La estrategia narrativa de Medina es sencilla en su superficie y, a la vez, complicada en su factura. Los capítulos se alternan contando lineal e independiente una historia que, se tiene la certeza, se cruzarán, convicción que es directamente proporcional a la ansiedad que sufre el lector por que eso ocurra cuanto antes. Y de ese encuentro de corrientes que acarrean hechos, lugares y personajes surgirá más de una revelación. Para ello el autor ha trabajado con sumo esmero el conflicto de cada historia, y dosificado también diversas intrigas. Resulta plausible cómo Medina consigue prolongar los secretos familiares hasta un punto en el que no pone en riesgo el equilibrio de la historia, valiéndose de paliativos de peso argumental, que no caen en la tentación de la anécdota, aunque sí se recubren, para bien, del maquillaje de su humor.
La historia transcurre ágil y sin tropiezos, para mostrar una sociedad donde los secretos familiares son algo así como el alma de la fiesta. Pero también entran al juego de la novela las leyendas urbanas y los secretos a voces, para salpimentar lo limeño, que destila un tinte muy especial en el hecho de pintar y desarrollar a los personajes, sin caer ni resbalar en el vicio de lo sociológico ni periodístico ni en lo autorreferencial. La novela está llevada con un estilo que marca una preocupación por el ritmo. Es rápida, pero da el tiempo para que el lector la deguste con tranquilidad. En ese sentido, el libro enfatiza la preocupación por el goce y el disfrute que debe procurar toda novela.

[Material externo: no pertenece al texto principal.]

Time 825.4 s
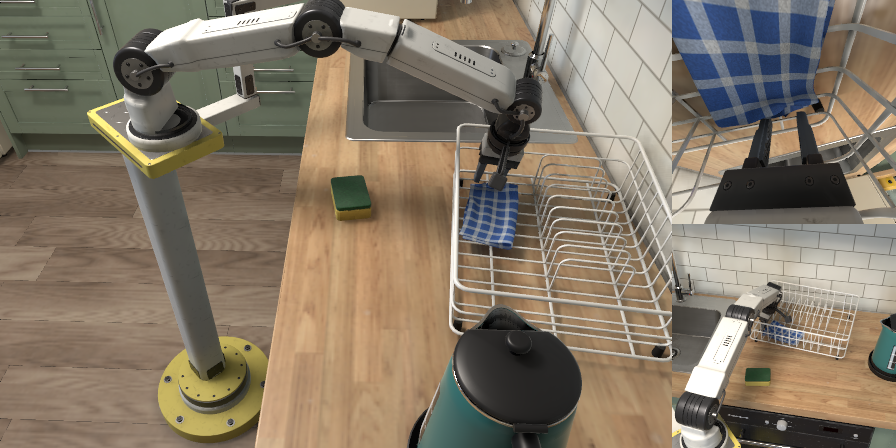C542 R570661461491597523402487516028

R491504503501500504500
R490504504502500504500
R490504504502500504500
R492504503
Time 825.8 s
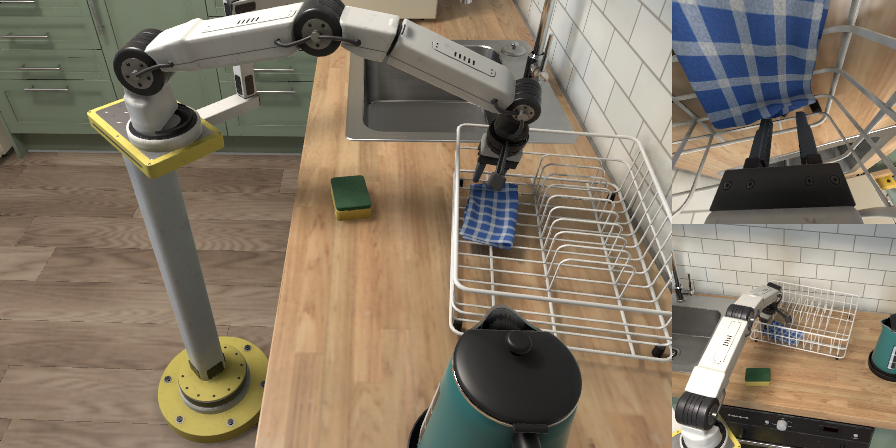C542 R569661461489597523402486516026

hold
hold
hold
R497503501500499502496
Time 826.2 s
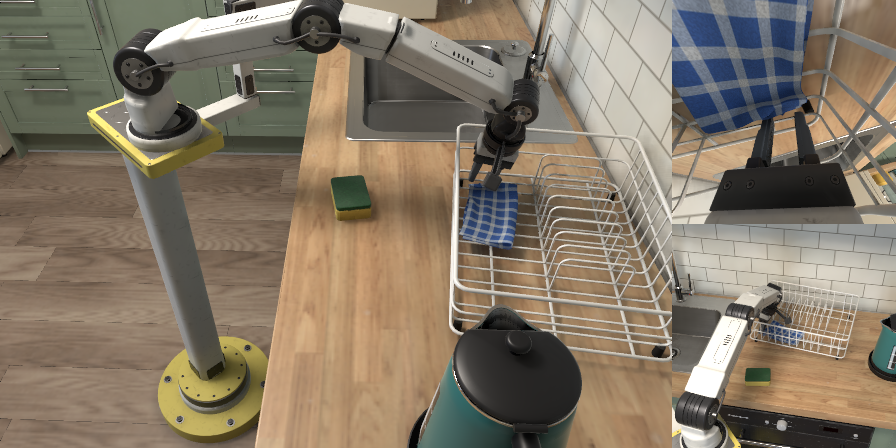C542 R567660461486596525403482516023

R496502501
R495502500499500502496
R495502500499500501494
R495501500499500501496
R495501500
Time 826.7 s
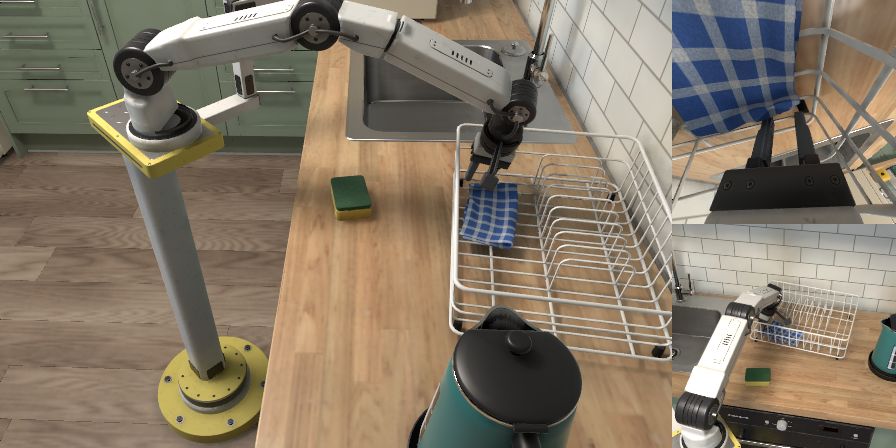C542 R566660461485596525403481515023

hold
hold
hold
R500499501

Desarrollada en veinte capítulos, El grito de la placenta es una historia de amor con todo lo que esta dulce y terrible palabra implica. Y es también una historia de muerte, tragedia, trasgresión y decadencia, que se concentra en mostrar y descubrirnos la cuota de pasión que exigen los más grandes sueños. Y estos, realzados con ingredientes real maravillosos, que contrastan con la seca proyección realista-urbana, hacen de El grito de la placenta una novela un tanto atípica en el mapa de la literatura peruana.
Desde cierto punto de vista, la novela es la historia de los hermanos Gabriel y Ernesto. En este plano de los hechos, que corresponde a los capítulos pares, se trata de una novela de educación sentimental. Medina urde hábilmente la relación entre Gabriel y Ernesto, en un momento clave de su crecimiento, cuando descubren una caja que al ser abierta deja escapar un estremecedor grito. Esta profanación, como suele ocurrir en los mitos y en la tradición literaria, alterará el orden familiar, generando una serie de sucesos nefastos.
Gabriel y Ernesto deberán pagar con su felicidad esta violación, aunque ellos ignoran lo que han hecho. Pero este es el nexo entre un pasado familiar idealizado, además de un resorte que cambiará radicalmente sus vidas. Con la apertura de la caja no solo dejan escapar un grito nada placentero que simboliza un viejo dolor familiar sino que quiebran una vieja promesa de su abuela (Camila). Ambos desconocen que han roto el equilibro de su dicha y que a partir de ese momento han perdido la inocencia.
Sin saberlo, han sido reclamados violentamente por el mundo de los adultos, un ámbito que los demuele y carcome con sus normas y reglas inflexibles. Junto con el grito que se escapó de la caja están el artificio de fisgonear lo prohibido a través de un oportuno hueco en una pared y la iniciación sexual de ambos, motores menores no menos importantes en esta novela que abre espacios de satisfacción para los personajes como contraparte a los sufrimientos que les tocará vivir.
Pero Medina va más allá de la historia de adolescentes incestuosos y con disfunción sexual. La novela explora también los entornos propios de la vida familiar. Plantea una saga, es decir, una historia familiar vista a través de sus generaciones, para contar también la historia de una casa, un barrio, una ciudad y un país. El autor no titubea al ubicar un hecho, recreando un tiempo pasado sin cometer anacronismos. Los pasajes de época nos sitúan en una Lima de estrictas convenciones sociales y familiares donde las relaciones de poder entre los adultos y los niños se perciben actualmente como desproporcionadas.
Francisco Medina, el autor, como nos refiere la cautivante portada del libro, nos invita a aguaitar licenciosamente su primera «perpetración» literaria. Con esta novela, este narrador nos recuerda, de paso, que el ejercicio literario no es el simple hecho de juntar palabras sino la decisión un tanto pervertida, peligrosa y subversiva de horadas las paredes que nos impiden ser felices y honestos.